The Thorn Queen
Page 3
“Yes. One day.” Queen Emery took another sip of wine. “In the meantime, I see an opportunity here.”
Meylyne’s mother sat back and sighed.
“You want me to cure Prince Piam of his rapid-aging disease.”
Queen Emery smiled. “How astute of you. It is a perfect solution, is it not? This way, you prove your loyalty to us and we pardon Meylyne. We all win.”
“We have tried this before, with disastrous results,” Meylyne’s mother replied. “My sorcery cannot cure him. Your doctors cannot cure him. Your explorers have died, in search of his cure—”
“Regardless of all that, you must cure him!”
Meylyne flinched as Queen Emery slammed her goblet down on the table. Wine splashed everywhere.
“Look at the state of my Queendom! You speak of war between our worlds? Well war within my world is near! Half of my queendom has lost faith in me. I need to show them that I am not some pathetic, cursed being—incapable of protecting them against a rogue garlysle, or giving them a healthy heir to the throne . . .”

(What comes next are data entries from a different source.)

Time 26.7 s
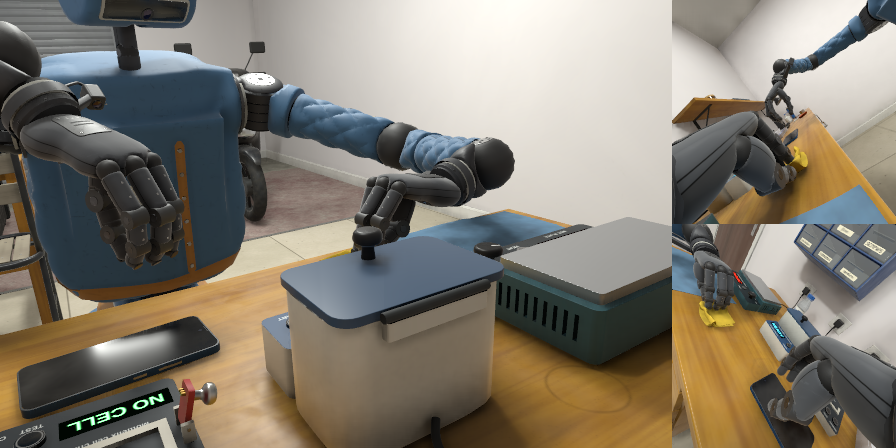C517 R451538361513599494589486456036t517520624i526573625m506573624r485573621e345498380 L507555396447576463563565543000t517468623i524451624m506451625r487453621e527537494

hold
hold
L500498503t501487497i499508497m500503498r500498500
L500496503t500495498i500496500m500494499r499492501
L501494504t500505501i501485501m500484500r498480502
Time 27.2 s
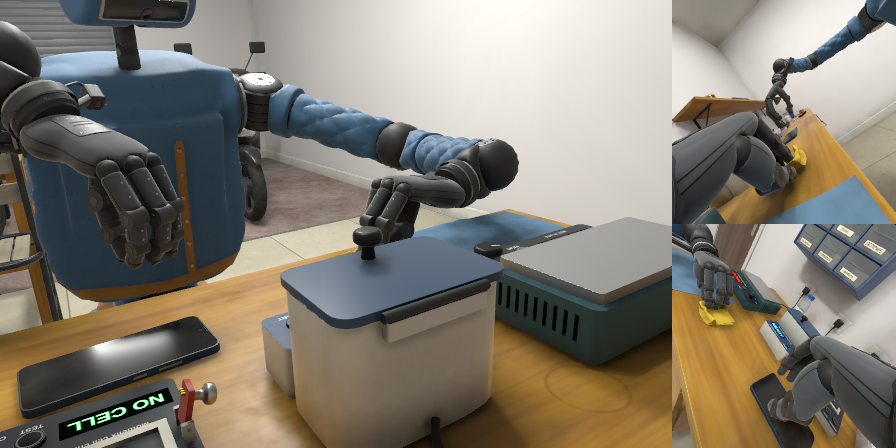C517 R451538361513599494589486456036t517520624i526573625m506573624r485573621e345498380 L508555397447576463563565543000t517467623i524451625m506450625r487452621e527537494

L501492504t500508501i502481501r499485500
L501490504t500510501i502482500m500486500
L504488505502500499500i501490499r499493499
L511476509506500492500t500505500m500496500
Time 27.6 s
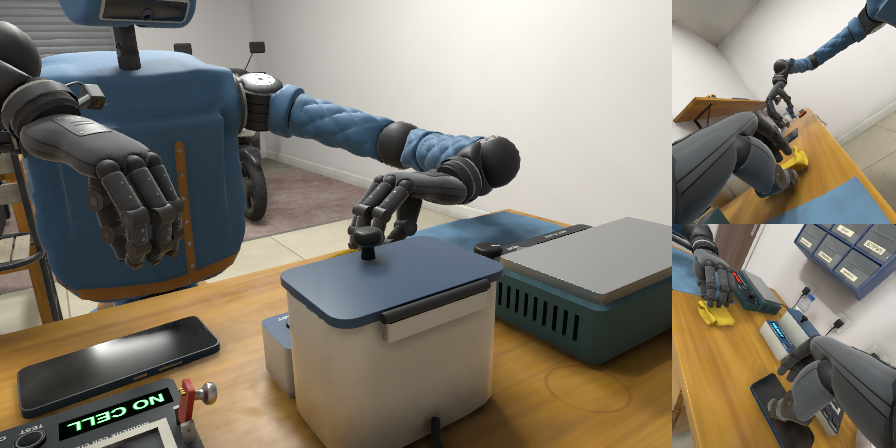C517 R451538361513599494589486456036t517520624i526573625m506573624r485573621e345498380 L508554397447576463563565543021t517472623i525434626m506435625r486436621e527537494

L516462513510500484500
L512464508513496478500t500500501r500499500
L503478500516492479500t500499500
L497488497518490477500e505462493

Queen Emery fell silent while a servant dabbed a cloth into her spilled wine. As soon as the servant had left, a bell sounded in the distance.

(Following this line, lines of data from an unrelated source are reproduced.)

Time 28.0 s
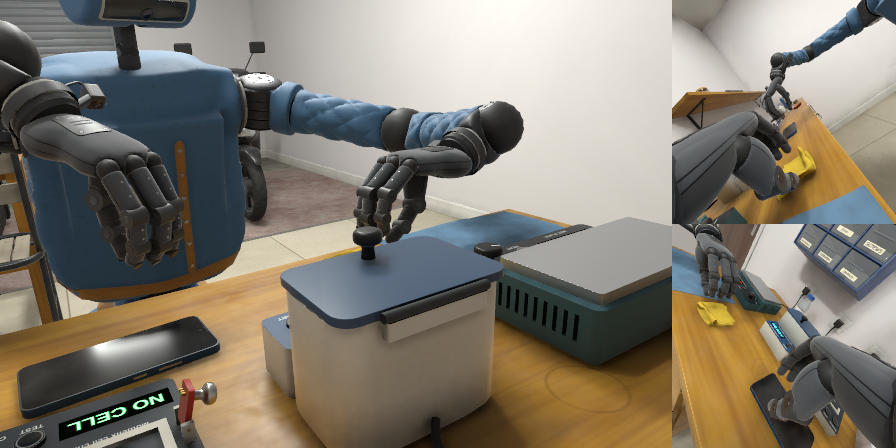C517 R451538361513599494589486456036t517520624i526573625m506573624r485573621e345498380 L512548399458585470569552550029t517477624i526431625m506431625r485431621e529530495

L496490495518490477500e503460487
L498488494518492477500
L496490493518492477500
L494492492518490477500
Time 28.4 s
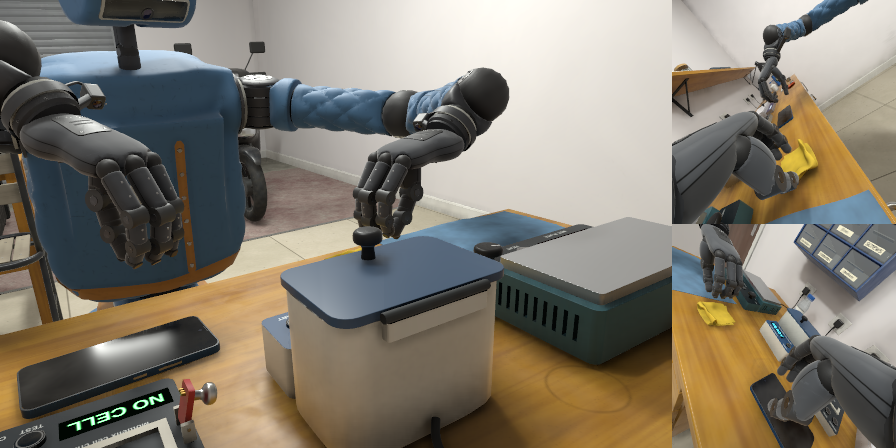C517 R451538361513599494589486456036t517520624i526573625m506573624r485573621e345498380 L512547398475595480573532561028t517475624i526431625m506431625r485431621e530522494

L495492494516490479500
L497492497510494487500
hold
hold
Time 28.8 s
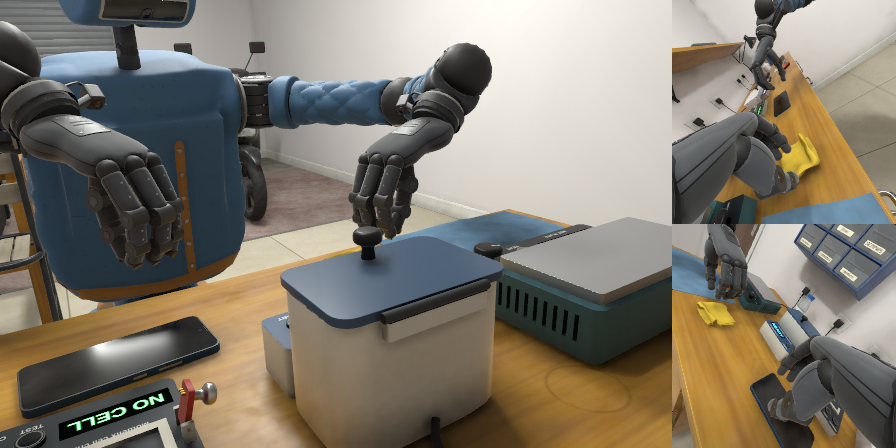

“You know that it will take more than Prince Piam’s good health to restore your people’s faith in you,” Groq said.
“Perhaps. Perhaps not.” Queen Emery drained the rest of her wine. “Either way, it is time to conclude this meeting. Are we clear on my terms?”

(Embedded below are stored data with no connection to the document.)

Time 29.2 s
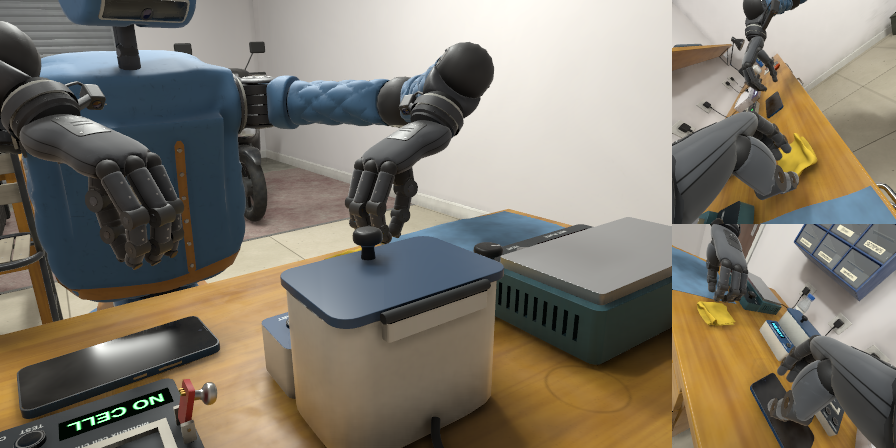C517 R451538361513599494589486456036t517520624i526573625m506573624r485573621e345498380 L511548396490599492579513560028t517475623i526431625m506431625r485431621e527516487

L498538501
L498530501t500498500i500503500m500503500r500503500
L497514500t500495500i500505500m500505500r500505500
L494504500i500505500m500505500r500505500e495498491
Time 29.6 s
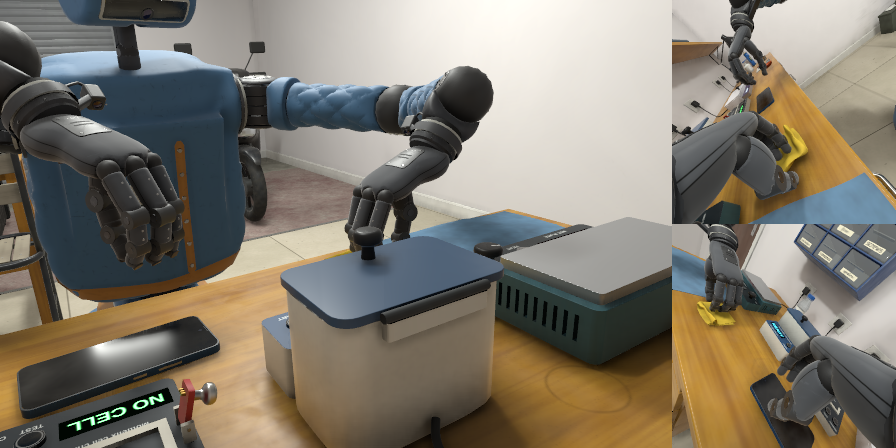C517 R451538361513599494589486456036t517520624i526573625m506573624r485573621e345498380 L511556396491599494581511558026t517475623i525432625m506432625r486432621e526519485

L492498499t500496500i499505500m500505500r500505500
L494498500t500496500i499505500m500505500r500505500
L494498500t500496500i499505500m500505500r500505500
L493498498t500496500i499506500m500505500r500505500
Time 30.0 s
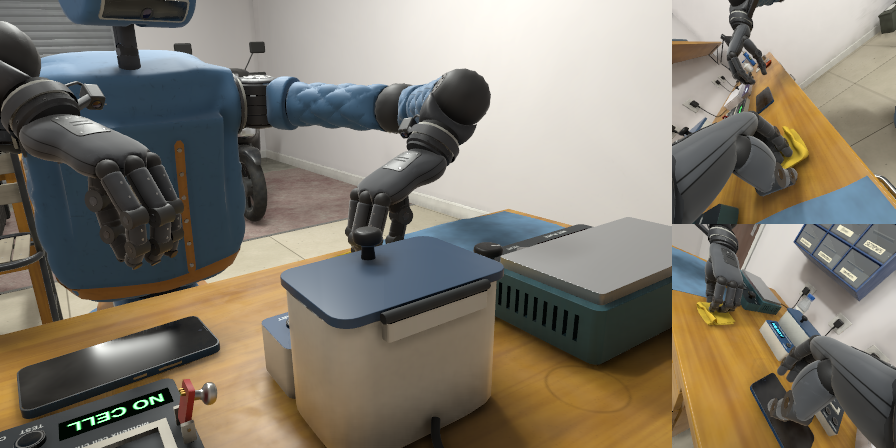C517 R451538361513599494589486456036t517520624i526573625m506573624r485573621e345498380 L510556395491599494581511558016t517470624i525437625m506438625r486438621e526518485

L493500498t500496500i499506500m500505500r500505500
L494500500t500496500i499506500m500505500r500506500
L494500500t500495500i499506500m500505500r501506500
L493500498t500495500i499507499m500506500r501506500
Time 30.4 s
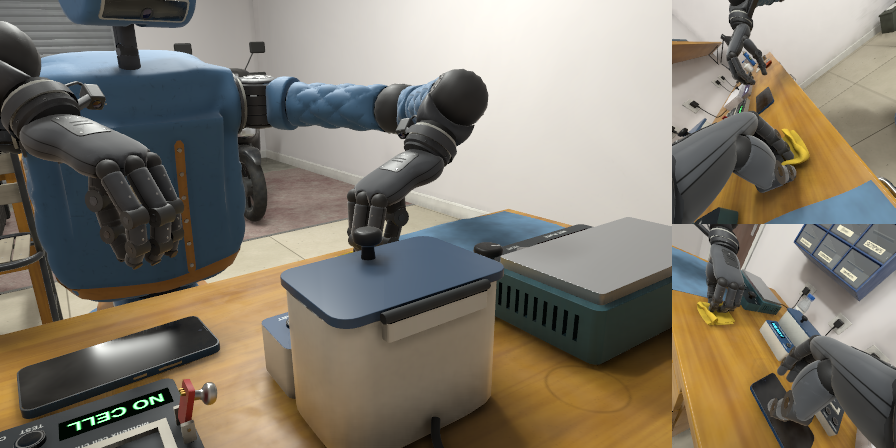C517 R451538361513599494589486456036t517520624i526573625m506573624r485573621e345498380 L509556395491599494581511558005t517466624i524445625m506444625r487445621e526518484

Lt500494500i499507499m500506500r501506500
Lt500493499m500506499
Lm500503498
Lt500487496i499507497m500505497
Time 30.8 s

“Yes,” said Meylyne’s mother. “You will pardon Meylyne as long as I cure Prince Piam.”
“Correct. Of course I shall have to imprison Meylyne in the Shadow Cellars in the meantime. I can’t have my people think I am entirely addle-pated. You have three months to find or conjure up my son’s cure. If you fail, I shall have to send Meylyne to the Snake People. It was, after all, a First Rule that she broke.”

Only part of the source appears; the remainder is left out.